In [6]:
from collections import defaultdict
from datetime import datetime
from math import sqrt

import numpy as np
import pandas as pd

%matplotlib inline

Read data


In [15]:
EUCLIDEAN = 'euclidean'
MANHATTAN = 'manhattan'
PEARSON = 'pearson'


def read_ratings_df():
    date_parser = lambda time_in_secs: datetime.utcfromtimestamp(float(time_in_secs))
    return pd.read_csv('ml-latest-small/ratings.csv', parse_dates=['timestamp'], date_parser=date_parser)


class MovieData(object):
    def __init__(self):
        self.ratings_df = read_ratings_df()
        self.ratings = defaultdict(dict)
        self.init_ratings()

    def init_ratings(self):
        for _, row in self.ratings_df.iterrows():
            self.ratings[row['userId']][row['movieId']] = row

    def get_movies(self, user_id):
        return set(self.ratings[user_id].keys())

    def get_unique_user_ids(self):
        return self.ratings_df['userId'].unique()

    def get_shared_ratings(self, user1_id, user2_id):
        movies1 = self.get_movies(user1_id)
        movies2 = self.get_movies(user2_id)

        shared_movies = movies1 & movies2

        ratings = {}

        for movie_id in shared_movies:
            ratings[movie_id] = (
                self.ratings[user1_id][movie_id]['rating'],
                self.ratings[user2_id][movie_id]['rating'],
            )

        return ratings

    @staticmethod
    def shared_ratings_to_np_arrays(shared_ratings):
        return np.array(shared_ratings.values()).T

    def get_euclidean_distance(self, user1_id, user2_id):
        shared_ratings = self.get_shared_ratings(user1_id, user2_id)

        if len(shared_ratings) == 0:
            return 0

        ratings = self.shared_ratings_to_np_arrays(shared_ratings)

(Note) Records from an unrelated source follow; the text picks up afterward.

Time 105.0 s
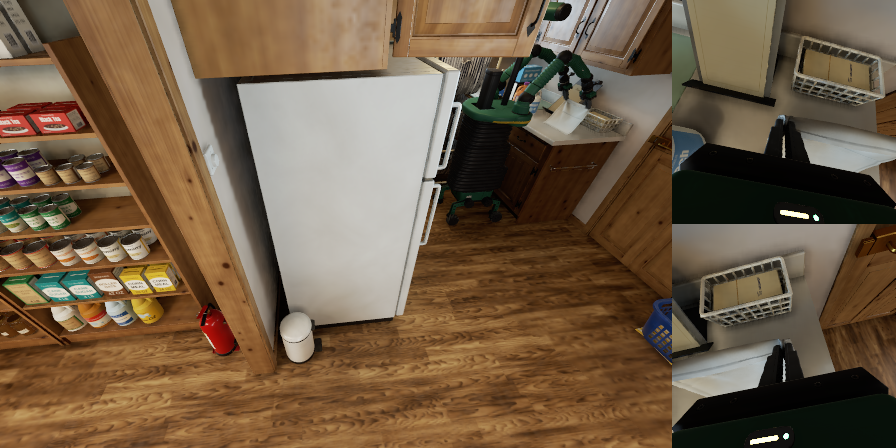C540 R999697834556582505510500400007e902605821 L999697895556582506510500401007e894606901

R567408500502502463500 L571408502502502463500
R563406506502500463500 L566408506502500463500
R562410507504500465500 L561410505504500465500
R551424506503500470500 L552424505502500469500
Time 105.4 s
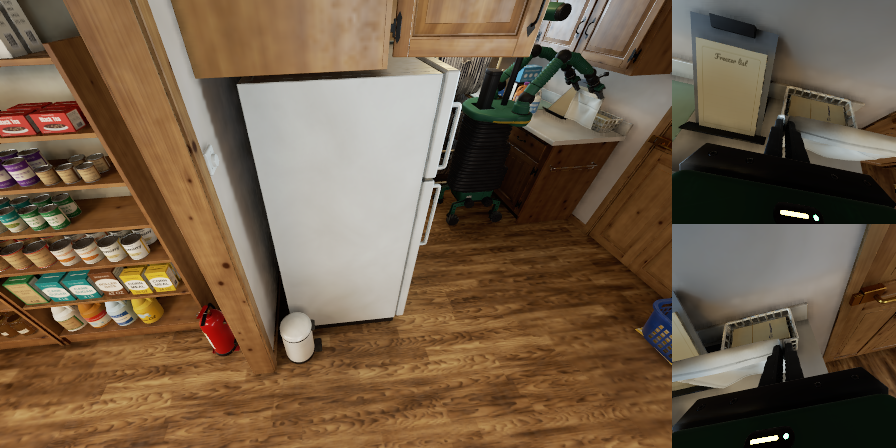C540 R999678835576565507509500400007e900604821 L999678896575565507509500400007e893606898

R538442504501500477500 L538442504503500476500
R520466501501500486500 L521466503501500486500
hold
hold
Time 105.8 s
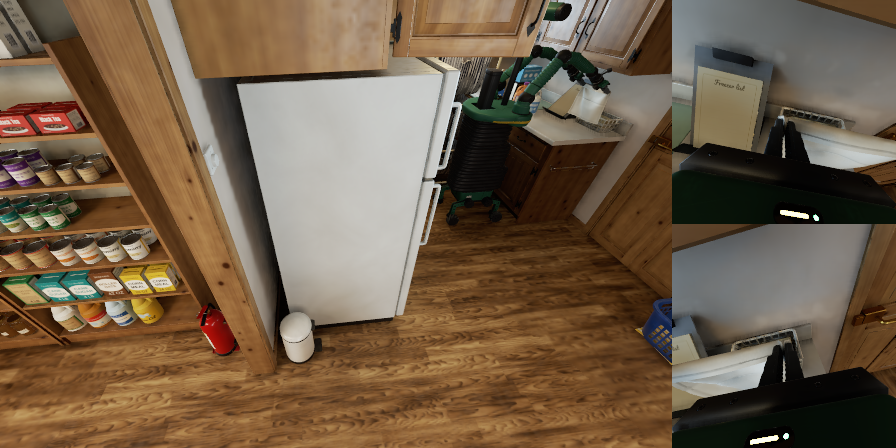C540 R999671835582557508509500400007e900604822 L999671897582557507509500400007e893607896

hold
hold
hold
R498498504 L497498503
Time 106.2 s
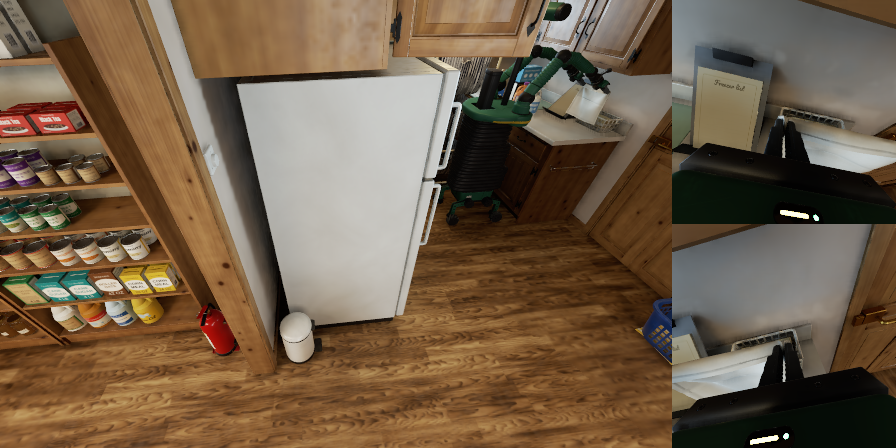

        ratings1 = ratings[0]
        ratings2 = ratings[1]

        sum_of_squares = np.power(ratings1 - ratings2, 2).sum()

        return 1 / (1 + sqrt(sum_of_squares))

    def get_manhattan_distance(self, user1_id, user2_id):
        shared_ratings = self.get_shared_ratings(user1_id, user2_id)

        if len(shared_ratings) == 0:
            return 0

        ratings = self.shared_ratings_to_np_arrays(shared_ratings)

        ratings1 = ratings[0]
        ratings2 = ratings[1]

        manhattan_sum = np.abs(ratings1 - ratings2).sum()

        return 1 / (1 + manhattan_sum)

    def get_pearson_correlation(self, user1_id, user2_id):
        shared_ratings = self.get_shared_ratings(user1_id, user2_id)

        num_ratings = len(shared_ratings)

        if num_ratings == 0:
            return 0

        ratings = self.shared_ratings_to_np_arrays(shared_ratings)

        ratings1 = ratings[0]
        ratings2 = ratings[1]

        mean1 = ratings1.mean()
        mean2 = ratings2.mean()

        std1 = ratings1.std()
        std2 = ratings2.std()

        if std1 == 0 or std2 == 0:
            return 0

        std_scores_1 = (ratings1 - mean1) / std1
        std_scores_2 = (ratings2 - mean2) / std2

        # numerically stable calculation of the Pearson correlation coefficient

        return abs((std_scores_1 * std_scores_2).sum() / (num_ratings - 1))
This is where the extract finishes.